Noise-Adaptive Confidence Sets for Linear Bandits and Application to Bayesian Optimization
Kwang-Sung Jun, Jungtaek Kim
TL;DR
This work addresses the challenge of learning under unknown noise in linear bandits by introducing two noise-adaptive strategies. Semi-adaptive LOSAN builds a weighted online ridge estimator with a confidence set whose width scales as $\tilde{O}(\sqrt{d\sigma_*^2 + \sigma_0^2})$, yielding improved regret bounds when the a priori noise bound is loose; fully adaptive LOFAV combines multiple base estimators into an intersection-of-ellipsoids to handle bounded noise, achieving variance-adaptive regret close to optimal and practical computation.

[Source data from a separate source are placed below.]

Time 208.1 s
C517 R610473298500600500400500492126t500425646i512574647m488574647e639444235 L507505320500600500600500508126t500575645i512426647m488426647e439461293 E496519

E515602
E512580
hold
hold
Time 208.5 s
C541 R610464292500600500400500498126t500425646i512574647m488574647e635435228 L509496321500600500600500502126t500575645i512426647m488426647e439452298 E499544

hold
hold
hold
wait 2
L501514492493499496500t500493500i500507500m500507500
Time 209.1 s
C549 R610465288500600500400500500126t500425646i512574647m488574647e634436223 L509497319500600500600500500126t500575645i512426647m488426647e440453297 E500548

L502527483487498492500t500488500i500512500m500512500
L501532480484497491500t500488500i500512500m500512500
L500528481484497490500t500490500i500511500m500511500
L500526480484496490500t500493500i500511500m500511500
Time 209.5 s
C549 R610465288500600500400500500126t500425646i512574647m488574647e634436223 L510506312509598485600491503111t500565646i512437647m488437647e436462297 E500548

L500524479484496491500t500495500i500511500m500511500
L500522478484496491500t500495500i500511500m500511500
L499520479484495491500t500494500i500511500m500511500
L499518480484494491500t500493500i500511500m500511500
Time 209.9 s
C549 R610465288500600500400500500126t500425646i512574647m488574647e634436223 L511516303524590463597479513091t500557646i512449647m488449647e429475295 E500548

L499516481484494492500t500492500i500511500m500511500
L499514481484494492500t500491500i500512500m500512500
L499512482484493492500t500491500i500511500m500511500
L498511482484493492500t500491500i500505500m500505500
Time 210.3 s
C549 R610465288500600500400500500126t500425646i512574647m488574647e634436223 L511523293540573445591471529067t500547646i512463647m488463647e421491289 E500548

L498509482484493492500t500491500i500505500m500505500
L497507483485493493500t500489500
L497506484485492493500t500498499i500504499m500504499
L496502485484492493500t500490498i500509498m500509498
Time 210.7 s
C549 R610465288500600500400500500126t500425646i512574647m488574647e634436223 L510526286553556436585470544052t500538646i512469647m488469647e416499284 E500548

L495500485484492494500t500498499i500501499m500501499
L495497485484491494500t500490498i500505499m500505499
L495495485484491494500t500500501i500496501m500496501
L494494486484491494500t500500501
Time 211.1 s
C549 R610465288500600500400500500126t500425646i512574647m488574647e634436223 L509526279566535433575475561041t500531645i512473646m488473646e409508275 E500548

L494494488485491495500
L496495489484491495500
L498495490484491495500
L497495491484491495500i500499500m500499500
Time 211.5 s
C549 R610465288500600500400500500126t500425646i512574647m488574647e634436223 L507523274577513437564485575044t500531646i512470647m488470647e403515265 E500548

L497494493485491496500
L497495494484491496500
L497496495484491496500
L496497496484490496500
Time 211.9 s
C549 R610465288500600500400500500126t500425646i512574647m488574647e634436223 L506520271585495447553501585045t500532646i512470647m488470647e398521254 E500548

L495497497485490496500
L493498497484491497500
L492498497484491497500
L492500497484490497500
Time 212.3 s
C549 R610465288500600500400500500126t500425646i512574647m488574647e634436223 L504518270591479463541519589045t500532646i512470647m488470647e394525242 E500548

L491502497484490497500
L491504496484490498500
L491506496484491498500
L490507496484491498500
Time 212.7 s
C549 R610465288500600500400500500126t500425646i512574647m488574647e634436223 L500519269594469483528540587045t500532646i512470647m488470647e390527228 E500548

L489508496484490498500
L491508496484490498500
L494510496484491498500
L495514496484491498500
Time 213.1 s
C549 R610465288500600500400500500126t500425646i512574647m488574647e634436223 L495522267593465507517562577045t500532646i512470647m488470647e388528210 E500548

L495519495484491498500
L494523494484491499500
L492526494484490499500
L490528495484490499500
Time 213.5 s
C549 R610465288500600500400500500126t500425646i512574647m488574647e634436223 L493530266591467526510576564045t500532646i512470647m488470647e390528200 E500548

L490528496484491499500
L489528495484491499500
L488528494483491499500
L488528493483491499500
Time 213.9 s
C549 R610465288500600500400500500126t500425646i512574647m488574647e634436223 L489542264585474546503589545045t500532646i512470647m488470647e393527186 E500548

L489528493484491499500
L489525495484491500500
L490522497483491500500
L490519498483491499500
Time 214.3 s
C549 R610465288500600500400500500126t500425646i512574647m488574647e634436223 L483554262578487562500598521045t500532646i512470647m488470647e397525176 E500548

The methods are empirically validated on synthetic tasks and Bayesian optimization benchmarks, where LOSAN and LOFAV show superior or comparable performance to OFUL and conventional Bayesian optimization, demonstrating practical variance adaptation in sequential decision-making. The proposed framework leverages regret equality from online learning to derive tight confidence sets and leads to practical algorithms that adapt to unknown noise while maintaining computational efficiency, with broad relevance to sequential optimization and BO applications.
Abstract
Adapting to a priori unknown noise level is a very important but challenging problem in sequential decision-making as efficient exploration typically requires knowledge of the noise level, which is often loosely specified. We report significant progress in addressing this issue for linear bandits in two respects. First, we propose a novel confidence set that is `semi-adaptive' to the unknown sub-Gaussian parameter $σ_*^2$ in the sense that the (normalized) confidence width scales with $\sqrt{dσ_*^2 + σ_0^2}$ where $d$ is the dimension and $σ_0^2$ is the specified sub-Gaussian parameter (known) that can be much larger than $σ_*^2$. This is a significant improvement over $\sqrt{dσ_0^2}$ of the standard confidence set of Abbasi-Yadkori et al. (2011), especially when $d$ is large or $σ_*^2=0$. We show that this leads to an improved regret bound in linear bandits. Second, for bounded rewards, we propose a novel variance-adaptive confidence set that has much improved numerical performance upon prior art. We then apply this confidence set to develop, as we claim, the first practical variance-adaptive linear bandit algorithm via an optimistic approach, which is enabled by our novel regret analysis technique. Both of our confidence sets rely critically on `regret equality' from online learning. Our empirical evaluation in diverse Bayesian optimization tasks shows that our proposed algorithms demonstrate better or comparable performance compared to existing methods.